Table 1: Concentration and Volumes of Titrated Solutions

Trial 1 Trial 2 Trial 3

Volume of NaOH initial (mL) 0.20 6.03 11.78

Volume of NaOH final (mL) 6.03 11.78 17.70

Concentration of NaOH (M) 0.198 0.198 0.198

Volume of KHT initial (mL) 0.00 0.00 11.14

Volume of KHT final (mL) 35.00 35.00 46.20

Concentration of KHT (M) 0.0330 0.0325 0.0334

Average solubility of KHT (M) 0.0330

Ksp of KHT 0.00109 0.00106 0.00112

Average Ksp of KHT 0.00109

Calculations

1. Concentrations of KHT

MAVA = MBVB

VB = 6.03 mL - 0.20 mL = 5.83 mL * (1 L / 1000 mL) = 0.00583 L

VA = 35.00 mL - 0.00 mL = 35.00 mL * (1 L / 1000 mL) = 0.03500 L

MA = (0.198 M * 0.00583 L) / (0.03500 L) = 0.0330 M

2. Concentrations of K+ and HT-

0.0330 M KHT * (1 mol K+ / 1 mol KHT) = 0.0330 M K+

0.0330 M KHT * (1 mol HT- / 1 mol KHT) = 0.0330 M HT-

3. Average solubility of KHT

(0.0330 M + 0.0325 M + 0.0334 M) / 3 = 0.0330 M

4. Ksp of KHT

Ksp = [K+][HT-]

Ksp = (0.0330 M)2 = 0.00109

5. Average Ksp of KHT

(0.00109 + 0.00106 + 0.00112) /3 = 0.00109

6. Percent error

(|0.00109 - 0.000917| / 0.000917) * 100% = 18.8%

Discussion

The volumes for each of the three trials were supposed to be the same, but there were small variations between each one.
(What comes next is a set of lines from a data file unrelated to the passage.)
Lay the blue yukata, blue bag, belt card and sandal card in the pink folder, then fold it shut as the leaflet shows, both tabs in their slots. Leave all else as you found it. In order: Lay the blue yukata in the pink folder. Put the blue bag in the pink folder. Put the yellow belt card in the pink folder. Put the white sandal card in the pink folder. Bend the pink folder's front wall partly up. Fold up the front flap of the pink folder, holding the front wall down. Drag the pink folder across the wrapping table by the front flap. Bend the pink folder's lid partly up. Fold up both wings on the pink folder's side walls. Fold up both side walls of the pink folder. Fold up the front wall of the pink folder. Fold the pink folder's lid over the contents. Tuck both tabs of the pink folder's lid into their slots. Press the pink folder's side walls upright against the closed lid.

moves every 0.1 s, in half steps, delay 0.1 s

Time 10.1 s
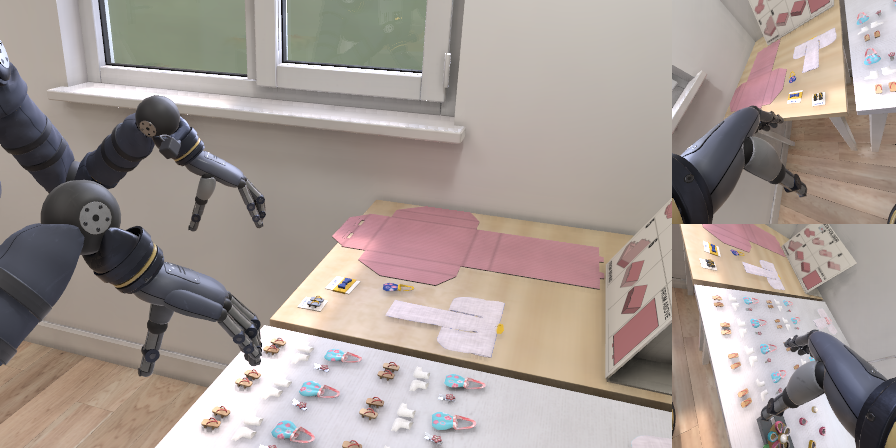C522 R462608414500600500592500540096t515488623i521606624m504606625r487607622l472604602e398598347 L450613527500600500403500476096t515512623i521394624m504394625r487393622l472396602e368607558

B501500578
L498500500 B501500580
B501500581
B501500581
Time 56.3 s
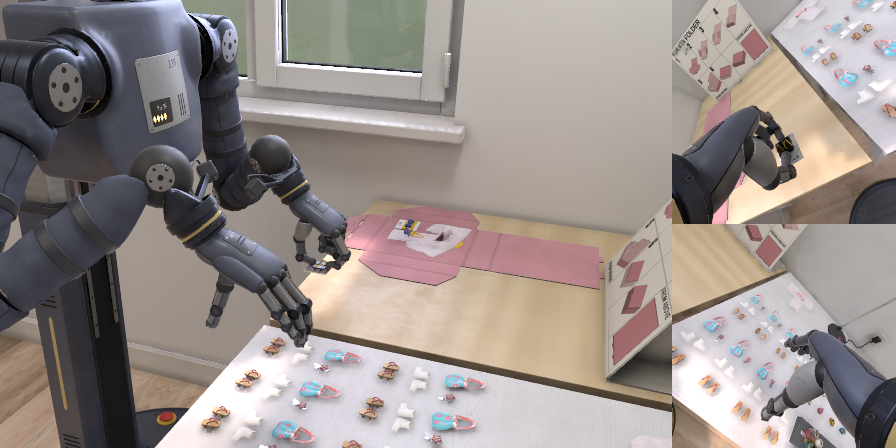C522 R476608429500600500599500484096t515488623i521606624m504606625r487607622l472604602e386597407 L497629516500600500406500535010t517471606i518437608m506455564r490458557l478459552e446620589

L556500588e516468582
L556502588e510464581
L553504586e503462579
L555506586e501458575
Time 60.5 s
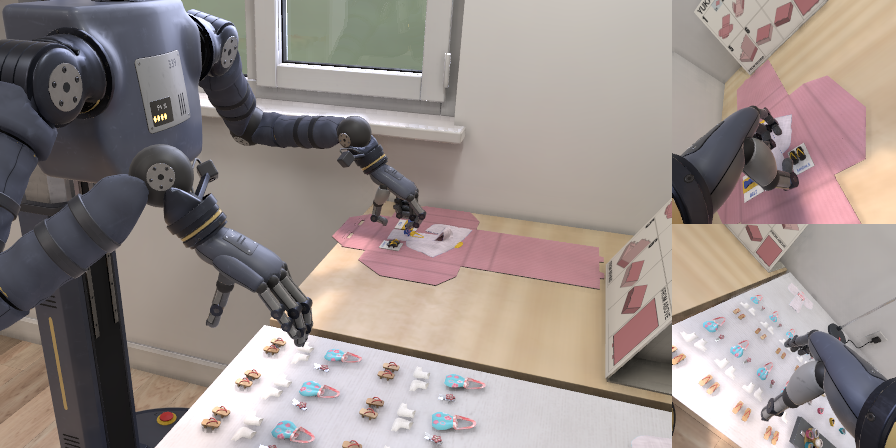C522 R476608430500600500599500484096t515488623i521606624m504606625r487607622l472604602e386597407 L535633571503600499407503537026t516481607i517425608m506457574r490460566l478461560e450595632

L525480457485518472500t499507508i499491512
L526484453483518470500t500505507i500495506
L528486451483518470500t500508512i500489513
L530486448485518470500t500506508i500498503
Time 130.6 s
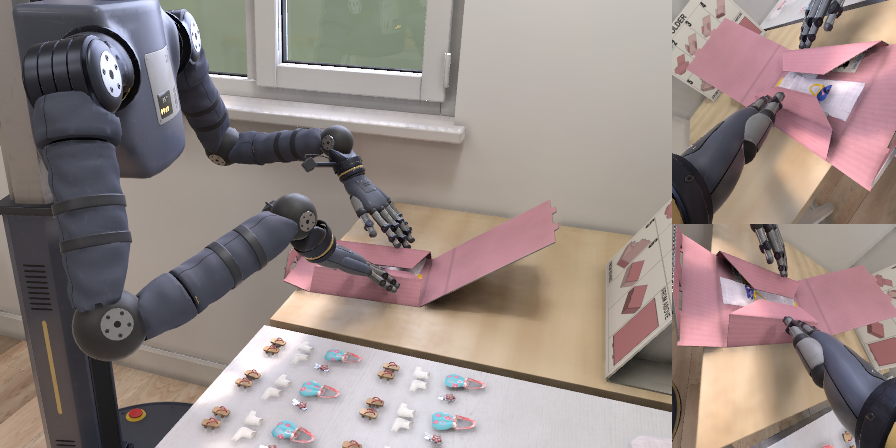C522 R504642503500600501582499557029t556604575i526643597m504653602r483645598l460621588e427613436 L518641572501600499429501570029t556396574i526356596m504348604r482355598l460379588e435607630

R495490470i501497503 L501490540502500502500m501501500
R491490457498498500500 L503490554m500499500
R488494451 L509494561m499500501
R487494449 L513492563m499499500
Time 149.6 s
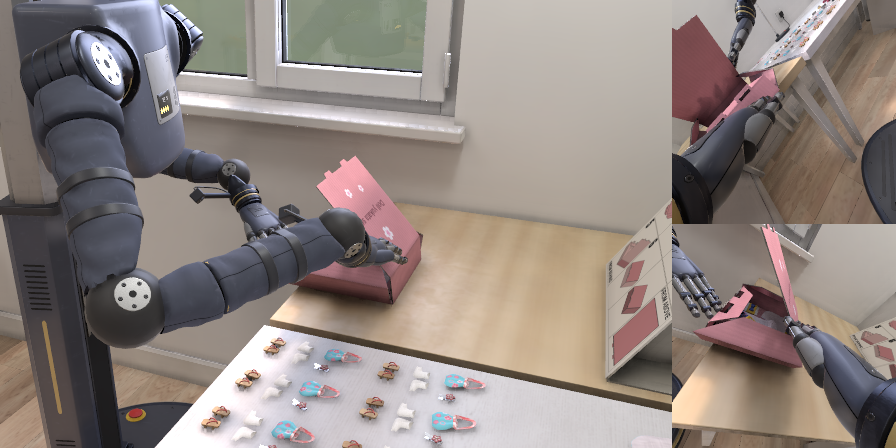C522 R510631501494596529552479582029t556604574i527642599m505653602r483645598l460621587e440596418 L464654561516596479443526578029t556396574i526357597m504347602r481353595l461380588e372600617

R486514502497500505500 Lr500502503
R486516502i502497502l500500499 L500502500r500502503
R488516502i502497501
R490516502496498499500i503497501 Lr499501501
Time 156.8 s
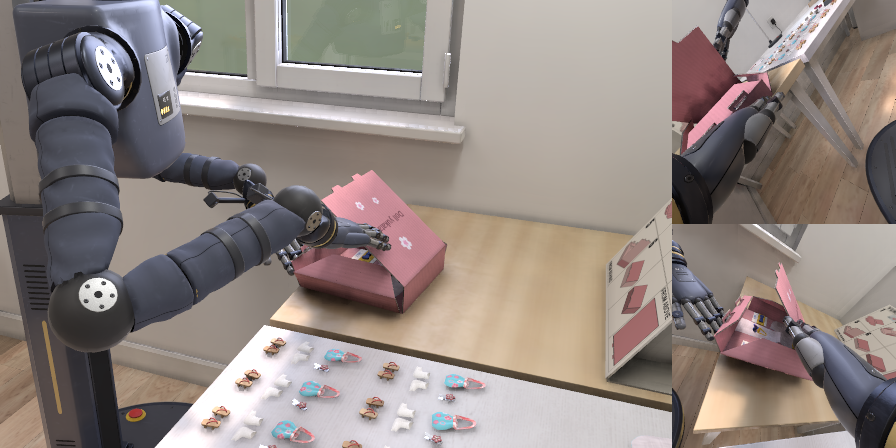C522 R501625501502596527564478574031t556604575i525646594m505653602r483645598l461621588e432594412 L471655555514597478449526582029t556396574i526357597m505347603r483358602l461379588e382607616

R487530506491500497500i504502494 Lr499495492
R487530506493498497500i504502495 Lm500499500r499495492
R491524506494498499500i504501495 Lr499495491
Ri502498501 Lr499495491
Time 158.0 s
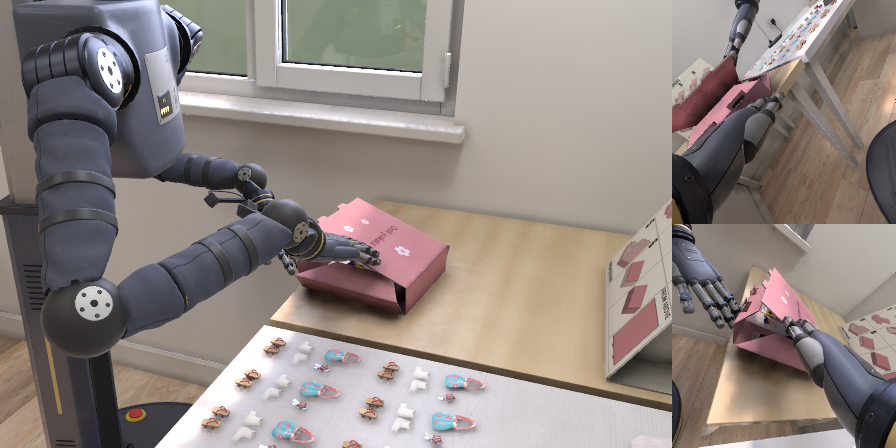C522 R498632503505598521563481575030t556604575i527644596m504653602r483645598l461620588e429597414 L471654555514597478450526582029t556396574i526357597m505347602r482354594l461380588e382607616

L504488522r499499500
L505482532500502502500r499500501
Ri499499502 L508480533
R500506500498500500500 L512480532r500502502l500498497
The concentration of sodium hydroxide was known, and the volumes of NaOH and KHT could be calculated by subtracting the initial volume from the final volume. Using these three known values and the dilution law, the concentration of KHT could be calculated. Because KHT dissolves into F in one to one ratios, the concentration of KHT was equal to the concentration of K+ and HT-. Ksp was determined by multiplying the concentration of K+ and HT-, and it was compared to the actual value. The percent error was moderately high, perhaps due to an overshoot during the titration, because the phenolphthalein indicator turned a dark purple in every trial. Another source of error may have been from excess water in the buret and beakers that may have diluted the solutions.

Conclusion

The percent error for this experiment was 18.8%, which is beyond the acceptable 5% margin. The experimental procedure ensured a saturated solution of KHT to be titrated with a solution of NaOH at a known concentration, but excess water may have altered these concentrations. Both the actual (0.000917) and experimental (0.00109) Ksp for KHT were very small numbers, which means KHT does not dissociate much into its ions in water; the equilibrium between KHT and K+ and HT- is reactant favored. Further experimentation could be done by titrating other solutions and determining their Ksp, to judge how good other solutions dissolve compared to KHT.